History

Australia
- Name: Kianga
- Launched: 1922

Australia (RAN)
- Name: Kianga
- Commissioned: 16 September 1941
- Decommissioned: 17 January 1946

General characteristics
- Tonnage: 338 gross tonnage
- Length: 135.6 ft (41 m)
- Beam: 32 ft (10 m)
- Depth: 8.2 ft (2 m)
- Armament: 1 × 12-pounder gun; 1 × 20mm Oerlikon cannon; 1 × .303-inch Vickers machine gun;

= HMAS Kianga =

Minesweeper operated by the Royal Australian Navy

HMAS Kianga was an auxiliary minesweeper operated by the Royal Australian Navy (RAN) during the Second World War. She was launched in 1922 by R. J. Lucey at Narooma. The ship operated as a coastal cargo steamer and was requisitioned by the RAN in 1941. She was not returned to her owners and was scuttled off Sydney Heads.

==Operational history==
Kianga was launched by R. J. Lucey at Narooma for Sawmillers Shipping Company in 1922. She ran aground on the Narooma bar on 5 January 1924 and was repaired at Morts Dock. She later ran aground at Binge Binge Point near Moruya on 19 June 1931.

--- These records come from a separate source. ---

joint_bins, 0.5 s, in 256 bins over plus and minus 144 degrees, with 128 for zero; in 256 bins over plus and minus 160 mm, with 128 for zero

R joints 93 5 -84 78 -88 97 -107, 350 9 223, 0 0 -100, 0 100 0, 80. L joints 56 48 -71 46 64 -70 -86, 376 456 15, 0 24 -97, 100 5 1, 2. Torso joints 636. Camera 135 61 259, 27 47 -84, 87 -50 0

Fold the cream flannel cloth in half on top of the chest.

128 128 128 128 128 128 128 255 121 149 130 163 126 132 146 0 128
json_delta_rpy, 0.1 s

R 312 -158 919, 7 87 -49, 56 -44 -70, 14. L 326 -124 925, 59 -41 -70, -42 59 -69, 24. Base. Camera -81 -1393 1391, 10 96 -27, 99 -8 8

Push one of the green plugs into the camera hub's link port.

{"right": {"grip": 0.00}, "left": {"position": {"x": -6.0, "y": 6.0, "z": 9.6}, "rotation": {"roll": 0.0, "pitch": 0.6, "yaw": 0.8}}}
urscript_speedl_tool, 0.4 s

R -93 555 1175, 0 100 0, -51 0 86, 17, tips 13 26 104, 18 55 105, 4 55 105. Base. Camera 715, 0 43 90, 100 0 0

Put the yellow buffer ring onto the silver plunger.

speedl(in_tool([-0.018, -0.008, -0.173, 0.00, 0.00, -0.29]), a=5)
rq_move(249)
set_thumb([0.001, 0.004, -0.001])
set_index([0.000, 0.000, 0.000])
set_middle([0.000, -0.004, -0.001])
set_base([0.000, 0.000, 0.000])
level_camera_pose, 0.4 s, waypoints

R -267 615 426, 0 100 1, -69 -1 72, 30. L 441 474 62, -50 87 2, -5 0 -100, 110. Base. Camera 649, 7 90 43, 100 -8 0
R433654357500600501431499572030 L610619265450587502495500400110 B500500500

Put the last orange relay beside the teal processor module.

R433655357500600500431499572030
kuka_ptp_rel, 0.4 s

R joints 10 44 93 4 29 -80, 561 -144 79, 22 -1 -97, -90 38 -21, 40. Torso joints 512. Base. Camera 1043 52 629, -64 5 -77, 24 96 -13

In 1933, she was sold to the Illawarra & South Coast Steam Navigation Company. Kianga was requisitioned by the RAN on 28 July 1941 and after being fitted out was commissioned as a minesweeper on 16 September 1941. During the war she was based at Brisbane with Minesweeping Group 74. Kianga was decommissioned on 17 January 1946 and she was scuttled off Sydney Heads on 7 July 1948.